Nature of Human Development

Competencies in the intrapersonal domain contribute significantly to students’ well-being, character development, and success.

Recently, the Boston-based Center for Curriculum Redesign (CCR) published a Character Qualities Framework that identifies six essential character qualities – mindfulness, curiosity, courage, resilience, ethics, and leadership. Facing the challenges of the 21st century requires a deliberate effort to cultivate in students personal growth and the ability to fulfill social and community responsibilities as global citizens. Often, non-academic, intrapersonal competencies such as perseverance, grit, tenacity, and a growth mindset have a strong relationship with an individual’s capacity to overcome challenges and achieve long-term success. These competencies are often linked to well-being and can be found in various competency frameworks under labels such as “Life and Career Skills” (P21), “Character Education” (Fullan), and “Lifelong Learning, Personal Management, and Well-being” (Alberta Education).

According to Paul Tough’s 2012 research on how children succeed, helping children at a young age to learn how to manage failure (in “child-sized adversity”) is important to building the self-confidence, self-regulation skills, sense of efficacy, and resilience that enable children to persist and overcome challenging circumstances. Research in the areas of innovation, entrepreneurship, and leadership also notes the importance of cultivating workforce capacities for risk-taking, perseverance, and managing for failure.

Research is under way to improve our understanding of how learning environments can more effectively support the development of competencies in the intrapersonal domain. Motivation and emotion play a central role in the development of intrapersonal competencies, and are also recognized as important determinants of thinking and learning. An understanding of the factors that influence motivation and emotion is therefore essential to providing a learning environment that promotes student success.

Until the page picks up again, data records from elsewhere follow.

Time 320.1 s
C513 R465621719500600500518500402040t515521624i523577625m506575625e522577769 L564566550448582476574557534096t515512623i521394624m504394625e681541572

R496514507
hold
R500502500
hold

An OECD report found that “students’ learning goals and goals in life, their thoughts about their own competence…their attributions of academic success or failure on various potential causes, and their interests and hobbies all contribute to the complex interplay of cognition and motivation”. Research by Professor Carol Dweck (2010) shows that “students’ mindsets have a direct influence on their grades and that teaching students to have a growth mind-set raises their grades and achievement test scores significantly”. Understanding the growth mindset is key to addressing the needs of the whole child. Stepping Stones, Ontario’s resource on positive youth development, highlights the interrelated and interdependent nature of human development through the cognitive, emotional, social, and physical domains. These domains are affected by the environment or context in which the student lives, and all reflect the core sense of self/spirit.